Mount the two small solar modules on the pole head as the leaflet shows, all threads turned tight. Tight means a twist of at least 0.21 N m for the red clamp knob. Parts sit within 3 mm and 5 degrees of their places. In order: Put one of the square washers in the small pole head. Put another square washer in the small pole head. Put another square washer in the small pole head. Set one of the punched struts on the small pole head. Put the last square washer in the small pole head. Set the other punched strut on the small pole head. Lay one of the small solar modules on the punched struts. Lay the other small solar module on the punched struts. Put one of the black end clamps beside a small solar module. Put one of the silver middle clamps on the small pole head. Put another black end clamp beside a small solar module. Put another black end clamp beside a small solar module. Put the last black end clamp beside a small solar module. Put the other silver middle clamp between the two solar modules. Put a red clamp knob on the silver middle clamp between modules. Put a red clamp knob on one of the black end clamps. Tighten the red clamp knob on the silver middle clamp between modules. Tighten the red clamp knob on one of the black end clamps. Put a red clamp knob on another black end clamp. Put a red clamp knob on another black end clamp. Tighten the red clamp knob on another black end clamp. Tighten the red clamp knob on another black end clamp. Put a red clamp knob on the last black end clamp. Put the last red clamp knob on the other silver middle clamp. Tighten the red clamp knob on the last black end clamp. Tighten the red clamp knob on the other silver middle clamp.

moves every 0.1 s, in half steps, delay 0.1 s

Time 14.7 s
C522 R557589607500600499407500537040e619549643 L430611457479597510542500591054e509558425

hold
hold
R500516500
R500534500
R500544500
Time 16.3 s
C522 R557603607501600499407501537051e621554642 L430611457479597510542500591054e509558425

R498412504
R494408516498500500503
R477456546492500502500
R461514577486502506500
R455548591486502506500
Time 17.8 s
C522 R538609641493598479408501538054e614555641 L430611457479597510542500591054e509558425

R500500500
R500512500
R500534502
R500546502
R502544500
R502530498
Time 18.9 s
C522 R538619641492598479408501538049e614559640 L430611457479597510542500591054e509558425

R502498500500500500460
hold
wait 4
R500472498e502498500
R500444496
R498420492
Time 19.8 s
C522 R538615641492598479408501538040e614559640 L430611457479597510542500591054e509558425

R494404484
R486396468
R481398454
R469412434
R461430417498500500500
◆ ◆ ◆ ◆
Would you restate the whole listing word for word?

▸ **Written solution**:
Mount the two small solar modules on the pole head as the leaflet shows, all threads turned tight. Tight means a twist of at least 0.21 N m for the red clamp knob. Parts sit within 3 mm and 5 degrees of their places. In order: Put one of the square washers in the small pole head. Put another square washer in the small pole head. Put another square washer in the small pole head. Set one of the punched struts on the small pole head. Put the last square washer in the small pole head. Set the other punched strut on the small pole head. Lay one of the small solar modules on the punched struts. Lay the other small solar module on the punched struts. Put one of the black end clamps beside a small solar module. Put one of the silver middle clamps on the small pole head. Put another black end clamp beside a small solar module. Put another black end clamp beside a small solar module. Put the last black end clamp beside a small solar module. Put the other silver middle clamp between the two solar modules. Put a red clamp knob on the silver middle clamp between modules. Put a red clamp knob on one of the black end clamps. Tighten the red clamp knob on the silver middle clamp between modules. Tighten the red clamp knob on one of the black end clamps. Put a red clamp knob on another black end clamp. Put a red clamp knob on another black end clamp. Tighten the red clamp knob on another black end clamp. Tighten the red clamp knob on another black end clamp. Put a red clamp knob on the last black end clamp. Put the last red clamp knob on the other silver middle clamp. Tighten the red clamp knob on the last black end clamp. Tighten the red clamp knob on the other silver middle clamp.

moves every 0.1 s, in half steps, delay 0.1 s

Time 14.7 s
C522 R557589607500600499407500537040e619549643 L430611457479597510542500591054e509558425

hold
hold
R500516500
R500534500
R500544500
Time 16.3 s
C522 R557603607501600499407501537051e621554642 L430611457479597510542500591054e509558425

R498412504
R494408516498500500503
R477456546492500502500
R461514577486502506500
R455548591486502506500
Time 17.8 s
C522 R538609641493598479408501538054e614555641 L430611457479597510542500591054e509558425

R500500500
R500512500
R500534502
R500546502
R502544500
R502530498
Time 18.9 s
C522 R538619641492598479408501538049e614559640 L430611457479597510542500591054e509558425

R502498500500500500460
hold
wait 4
R500472498e502498500
R500444496
R498420492
Time 19.8 s
C522 R538615641492598479408501538040e614559640 L430611457479597510542500591054e509558425

R494404484
R486396468
R481398454
R469412434
R461430417498500500500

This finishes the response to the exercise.